Posted by: Jeff Lipshaw | Sep 13, 2006 3:37:31 PM

Friends don't let friends publish in law reviews. People who won't submit themselves to a peer review aren't grownups.

Posted by: Kate Litvak | Sep 13, 2006 3:26:14 PM

I agree with Orin Kerr, but I think you have to take the original comment in context. I don't believe that Ethan Leib was endorsing this viewpoint, or even suggesting that it is or ought to be permissible, rather that it is an unfortunate possibility that inevitably occurs.
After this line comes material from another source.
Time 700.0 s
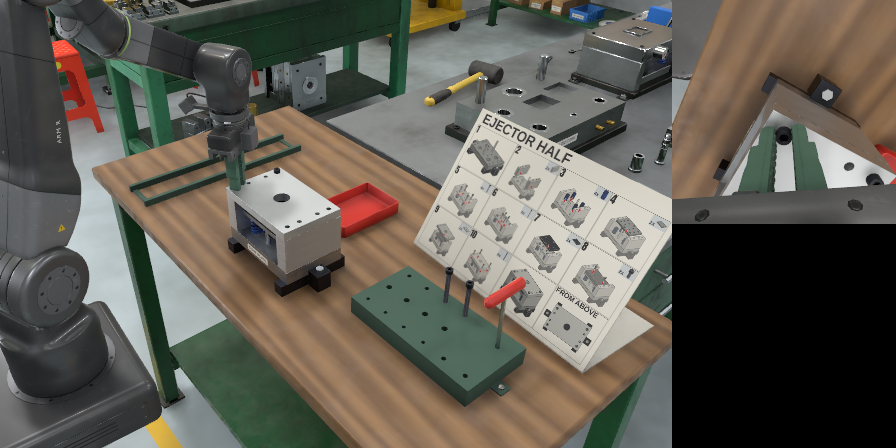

Posted by: Bart Motes | Sep 13, 2006 2:56:05 PM

Ethan writes:

And let's face it: even if your idea has been discussed before by an unknown scholar in an obscure law review, it remains ripe for discussion in the better law reviews and you can safely ignore the earlier work

Woah. I couldn't disagree more. If some unknown scholar hit upon a great idea, I think we should try to make that unknown scholar known, not try to ignore the earlier work.

Posted by: Orin Kerr | Sep 13, 2006 2:50:11 PM

The point you make about derivative works can operate in reverse. My training subcite assignment was of an article on a subject with which I had a passing acquaintance. I was surprised to find that the article, by an unknown scholar, was entirely derivative of a very prominent scholar in the same field, whose landmark article I had read. As far as I could tell, it added nothing new. Obscure schools, obscure scholars, but in this case obscure topics seem to obscure "borrowing." I would still be surprised if people screened articles in that fashion when doing research. If you search West and Lexis, you get basically the same results. But using JSTOR provides a totally different set, and if you know the right journals to search on HeinOnline, you get a whole nother set. I don't know why anyone would want to exclude anything from their searches.

Posted by: Bart Motes | Sep 13, 2006 10:38:56 AM

I seriously doubt this, because I think that WL and Lexis allow people to search for ideas that they either want to hear (and therefore reprint them), or search for summaries of fields that they are interested in. In my experience, this is why most people use WL and Lexis.

Hein has a feature which allows people to only look at “top” journals, but since their searching capabilities are limited, it isn’t used that much.